Senator
- In office 21 April 1948 – 6 December 1950
- Constituency: Agricultural Panel

Personal details
- Born: 1 March 1907 County Galway, Ireland
- Died: 20 September 1998 (aged 91)
- Party: Labour Party
- Spouse: Ann Grattan

= Robert Malachy Burke =

Irish activist and politician (1907–1998)

Robert Malachy Burke (1 March 1907 – 20 September 1998) was an Irish Christian socialist, philanthropist and politician. He was born into a landed Church of Ireland family at Ballydugan, Loughrea, County Galway.

He was active (alongside his wife, Ann Grattan of Belfast) in a variety of organisations in the fields of community development, co-operativism, peace activism, religion, and politics. At Toghermore, Tuam (the birthplace of his mother, Ethel Maud Henry), where he came to live following his parents' separation, he established an innovative co-operative farm.

As a Labour Party representative, he sat on Galway County Council, but despite polling strongly in Galway East at a number of elections, he was not elected to the Dáil Éireann.

He was elected to Seanad Éireann in 1948 for the Agricultural Panel, but resigned his seat on 6 December 1950.
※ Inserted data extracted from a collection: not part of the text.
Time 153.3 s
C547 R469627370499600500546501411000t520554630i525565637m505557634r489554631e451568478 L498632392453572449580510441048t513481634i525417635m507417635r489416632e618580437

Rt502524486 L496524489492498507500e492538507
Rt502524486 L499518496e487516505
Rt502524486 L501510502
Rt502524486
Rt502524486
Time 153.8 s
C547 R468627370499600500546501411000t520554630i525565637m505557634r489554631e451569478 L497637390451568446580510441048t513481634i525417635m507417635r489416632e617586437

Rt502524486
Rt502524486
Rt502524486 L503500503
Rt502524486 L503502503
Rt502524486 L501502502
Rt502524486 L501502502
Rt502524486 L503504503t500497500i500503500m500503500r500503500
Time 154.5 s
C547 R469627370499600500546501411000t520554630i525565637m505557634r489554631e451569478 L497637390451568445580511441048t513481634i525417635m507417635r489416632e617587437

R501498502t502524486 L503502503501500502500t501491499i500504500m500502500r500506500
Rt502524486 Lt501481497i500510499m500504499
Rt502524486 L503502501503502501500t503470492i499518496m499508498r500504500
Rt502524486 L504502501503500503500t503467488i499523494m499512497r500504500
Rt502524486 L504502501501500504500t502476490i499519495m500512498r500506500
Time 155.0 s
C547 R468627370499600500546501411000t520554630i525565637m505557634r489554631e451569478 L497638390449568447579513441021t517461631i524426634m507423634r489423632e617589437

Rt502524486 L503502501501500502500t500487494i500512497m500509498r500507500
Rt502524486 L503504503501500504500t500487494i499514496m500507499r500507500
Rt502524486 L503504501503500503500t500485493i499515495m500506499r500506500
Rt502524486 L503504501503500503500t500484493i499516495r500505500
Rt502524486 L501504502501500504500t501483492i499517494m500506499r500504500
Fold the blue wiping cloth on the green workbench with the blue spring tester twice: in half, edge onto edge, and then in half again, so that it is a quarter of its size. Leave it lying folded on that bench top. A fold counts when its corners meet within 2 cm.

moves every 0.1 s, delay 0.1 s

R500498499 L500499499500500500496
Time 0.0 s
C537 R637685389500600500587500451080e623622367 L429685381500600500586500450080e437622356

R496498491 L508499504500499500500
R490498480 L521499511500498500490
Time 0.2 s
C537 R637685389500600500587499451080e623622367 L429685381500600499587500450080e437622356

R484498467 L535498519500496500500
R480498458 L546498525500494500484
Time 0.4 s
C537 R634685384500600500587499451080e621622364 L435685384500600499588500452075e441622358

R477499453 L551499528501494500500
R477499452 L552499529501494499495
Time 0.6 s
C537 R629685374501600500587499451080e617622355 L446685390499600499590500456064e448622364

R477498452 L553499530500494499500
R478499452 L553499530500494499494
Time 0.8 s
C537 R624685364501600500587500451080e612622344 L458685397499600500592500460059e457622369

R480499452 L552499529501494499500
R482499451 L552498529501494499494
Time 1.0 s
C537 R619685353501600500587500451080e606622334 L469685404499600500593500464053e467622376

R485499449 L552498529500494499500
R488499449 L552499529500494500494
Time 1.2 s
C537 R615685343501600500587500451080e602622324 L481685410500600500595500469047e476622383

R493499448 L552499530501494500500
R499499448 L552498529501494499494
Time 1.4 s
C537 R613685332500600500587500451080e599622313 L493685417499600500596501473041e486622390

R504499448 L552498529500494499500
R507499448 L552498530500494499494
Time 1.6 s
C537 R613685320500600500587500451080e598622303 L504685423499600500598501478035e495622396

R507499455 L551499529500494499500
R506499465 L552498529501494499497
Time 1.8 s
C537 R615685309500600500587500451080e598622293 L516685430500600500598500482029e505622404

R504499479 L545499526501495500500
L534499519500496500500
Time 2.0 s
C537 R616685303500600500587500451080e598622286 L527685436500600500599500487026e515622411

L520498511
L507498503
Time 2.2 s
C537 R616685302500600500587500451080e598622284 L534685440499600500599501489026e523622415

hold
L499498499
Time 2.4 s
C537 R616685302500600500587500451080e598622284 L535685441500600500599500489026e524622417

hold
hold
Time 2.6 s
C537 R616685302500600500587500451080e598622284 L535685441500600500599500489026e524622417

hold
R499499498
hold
Following the death of his mother, Burke gifted his property to the Irish health authorities for use in the struggle against tuberculosis, and, early in 1951, he took up a position as a development worker with an Anglican charity in Nigeria. Alongside his wife, he worked during the next decades with various agencies in Africa, before the couple retired to Belfast. He died in 1998.

==Sources==
- John Cunningham, 'Bobby Burke: Christian Socialist', in J.A. Claffey (ed.) Glimpses of Tuam since the Famine, Tuam 1997, pp. 239–53.